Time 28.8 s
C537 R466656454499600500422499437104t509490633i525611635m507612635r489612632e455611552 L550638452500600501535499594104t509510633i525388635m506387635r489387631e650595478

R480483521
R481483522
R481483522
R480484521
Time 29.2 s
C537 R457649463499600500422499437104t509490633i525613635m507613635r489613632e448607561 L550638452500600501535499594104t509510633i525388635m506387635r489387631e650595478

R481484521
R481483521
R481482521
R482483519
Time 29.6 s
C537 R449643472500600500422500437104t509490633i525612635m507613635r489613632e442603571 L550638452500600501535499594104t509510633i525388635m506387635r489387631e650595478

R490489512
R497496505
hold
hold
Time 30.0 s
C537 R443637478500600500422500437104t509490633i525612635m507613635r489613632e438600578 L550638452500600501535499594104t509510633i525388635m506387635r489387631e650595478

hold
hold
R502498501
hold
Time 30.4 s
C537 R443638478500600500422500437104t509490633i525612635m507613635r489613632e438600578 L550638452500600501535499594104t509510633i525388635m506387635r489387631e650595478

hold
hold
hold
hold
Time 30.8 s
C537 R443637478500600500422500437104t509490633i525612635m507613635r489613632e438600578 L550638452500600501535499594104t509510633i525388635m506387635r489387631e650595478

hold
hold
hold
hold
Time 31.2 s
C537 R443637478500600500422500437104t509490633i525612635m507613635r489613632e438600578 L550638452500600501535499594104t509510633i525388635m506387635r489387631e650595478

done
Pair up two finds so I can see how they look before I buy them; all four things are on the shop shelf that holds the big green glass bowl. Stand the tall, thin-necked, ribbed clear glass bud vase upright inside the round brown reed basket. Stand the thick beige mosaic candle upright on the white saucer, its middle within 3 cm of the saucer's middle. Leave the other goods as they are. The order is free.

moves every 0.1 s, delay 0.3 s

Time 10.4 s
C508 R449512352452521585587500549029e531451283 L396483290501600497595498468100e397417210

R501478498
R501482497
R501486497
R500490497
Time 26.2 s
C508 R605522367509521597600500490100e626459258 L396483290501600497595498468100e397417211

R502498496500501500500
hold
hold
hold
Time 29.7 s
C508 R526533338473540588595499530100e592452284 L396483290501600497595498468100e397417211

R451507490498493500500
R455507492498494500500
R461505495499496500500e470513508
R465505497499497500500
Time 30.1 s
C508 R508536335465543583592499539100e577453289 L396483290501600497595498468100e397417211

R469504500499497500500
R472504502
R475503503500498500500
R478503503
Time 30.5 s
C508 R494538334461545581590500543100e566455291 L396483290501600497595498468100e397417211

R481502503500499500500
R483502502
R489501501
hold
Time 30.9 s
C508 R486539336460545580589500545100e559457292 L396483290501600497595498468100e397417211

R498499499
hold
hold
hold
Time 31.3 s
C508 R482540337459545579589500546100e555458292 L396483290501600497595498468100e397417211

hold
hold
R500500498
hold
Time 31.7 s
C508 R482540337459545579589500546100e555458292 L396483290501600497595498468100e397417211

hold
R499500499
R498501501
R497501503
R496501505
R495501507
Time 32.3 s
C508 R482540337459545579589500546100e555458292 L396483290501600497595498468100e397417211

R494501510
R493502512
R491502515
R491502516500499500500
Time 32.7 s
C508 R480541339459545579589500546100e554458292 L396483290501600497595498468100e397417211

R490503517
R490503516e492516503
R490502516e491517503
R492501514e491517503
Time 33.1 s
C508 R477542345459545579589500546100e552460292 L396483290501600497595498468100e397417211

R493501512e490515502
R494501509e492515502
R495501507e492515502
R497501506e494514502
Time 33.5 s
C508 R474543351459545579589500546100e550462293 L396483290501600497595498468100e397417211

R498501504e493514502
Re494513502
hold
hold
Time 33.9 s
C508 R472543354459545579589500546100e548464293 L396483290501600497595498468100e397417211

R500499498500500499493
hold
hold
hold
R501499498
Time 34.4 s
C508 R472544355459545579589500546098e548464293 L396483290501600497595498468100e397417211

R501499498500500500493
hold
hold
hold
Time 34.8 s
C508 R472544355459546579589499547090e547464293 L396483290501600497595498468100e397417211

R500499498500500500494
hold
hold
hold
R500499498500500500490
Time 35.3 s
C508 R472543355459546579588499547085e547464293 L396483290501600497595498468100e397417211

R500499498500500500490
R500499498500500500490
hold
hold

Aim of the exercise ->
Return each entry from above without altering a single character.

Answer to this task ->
Time 28.8 s
C537 R466656454499600500422499437104t509490633i525611635m507612635r489612632e455611552 L550638452500600501535499594104t509510633i525388635m506387635r489387631e650595478

R480483521
R481483522
R481483522
R480484521
Time 29.2 s
C537 R457649463499600500422499437104t509490633i525613635m507613635r489613632e448607561 L550638452500600501535499594104t509510633i525388635m506387635r489387631e650595478

R481484521
R481483521
R481482521
R482483519
Time 29.6 s
C537 R449643472500600500422500437104t509490633i525612635m507613635r489613632e442603571 L550638452500600501535499594104t509510633i525388635m506387635r489387631e650595478

R490489512
R497496505
hold
hold
Time 30.0 s
C537 R443637478500600500422500437104t509490633i525612635m507613635r489613632e438600578 L550638452500600501535499594104t509510633i525388635m506387635r489387631e650595478

hold
hold
R502498501
hold
Time 30.4 s
C537 R443638478500600500422500437104t509490633i525612635m507613635r489613632e438600578 L550638452500600501535499594104t509510633i525388635m506387635r489387631e650595478

hold
hold
hold
hold
Time 30.8 s
C537 R443637478500600500422500437104t509490633i525612635m507613635r489613632e438600578 L550638452500600501535499594104t509510633i525388635m506387635r489387631e650595478

hold
hold
hold
hold
Time 31.2 s
C537 R443637478500600500422500437104t509490633i525612635m507613635r489613632e438600578 L550638452500600501535499594104t509510633i525388635m506387635r489387631e650595478

done
Pair up two finds so I can see how they look before I buy them; all four things are on the shop shelf that holds the big green glass bowl. Stand the tall, thin-necked, ribbed clear glass bud vase upright inside the round brown reed basket. Stand the thick beige mosaic candle upright on the white saucer, its middle within 3 cm of the saucer's middle. Leave the other goods as they are. The order is free.

moves every 0.1 s, delay 0.3 s

Time 10.4 s
C508 R449512352452521585587500549029e531451283 L396483290501600497595498468100e397417210

R501478498
R501482497
R501486497
R500490497
Time 26.2 s
C508 R605522367509521597600500490100e626459258 L396483290501600497595498468100e397417211

R502498496500501500500
hold
hold
hold
Time 29.7 s
C508 R526533338473540588595499530100e592452284 L396483290501600497595498468100e397417211

R451507490498493500500
R455507492498494500500
R461505495499496500500e470513508
R465505497499497500500
Time 30.1 s
C508 R508536335465543583592499539100e577453289 L396483290501600497595498468100e397417211

R469504500499497500500
R472504502
R475503503500498500500
R478503503
Time 30.5 s
C508 R494538334461545581590500543100e566455291 L396483290501600497595498468100e397417211

R481502503500499500500
R483502502
R489501501
hold
Time 30.9 s
C508 R486539336460545580589500545100e559457292 L396483290501600497595498468100e397417211

R498499499
hold
hold
hold
Time 31.3 s
C508 R482540337459545579589500546100e555458292 L396483290501600497595498468100e397417211

hold
hold
R500500498
hold
Time 31.7 s
C508 R482540337459545579589500546100e555458292 L396483290501600497595498468100e397417211

hold
R499500499
R498501501
R497501503
R496501505
R495501507
Time 32.3 s
C508 R482540337459545579589500546100e555458292 L396483290501600497595498468100e397417211

R494501510
R493502512
R491502515
R491502516500499500500
Time 32.7 s
C508 R480541339459545579589500546100e554458292 L396483290501600497595498468100e397417211

R490503517
R490503516e492516503
R490502516e491517503
R492501514e491517503
Time 33.1 s
C508 R477542345459545579589500546100e552460292 L396483290501600497595498468100e397417211

R493501512e490515502
R494501509e492515502
R495501507e492515502
R497501506e494514502
Time 33.5 s
C508 R474543351459545579589500546100e550462293 L396483290501600497595498468100e397417211

R498501504e493514502
Re494513502
hold
hold
Time 33.9 s
C508 R472543354459545579589500546100e548464293 L396483290501600497595498468100e397417211

R500499498500500499493
hold
hold
hold
R501499498
Time 34.4 s
C508 R472544355459545579589500546098e548464293 L396483290501600497595498468100e397417211

R501499498500500500493
hold
hold
hold
Time 34.8 s
C508 R472544355459546579589499547090e547464293 L396483290501600497595498468100e397417211

R500499498500500500494
hold
hold
hold
R500499498500500500490
Time 35.3 s
C508 R472543355459546579588499547085e547464293 L396483290501600497595498468100e397417211

R500499498500500500490
R500499498500500500490
hold
hold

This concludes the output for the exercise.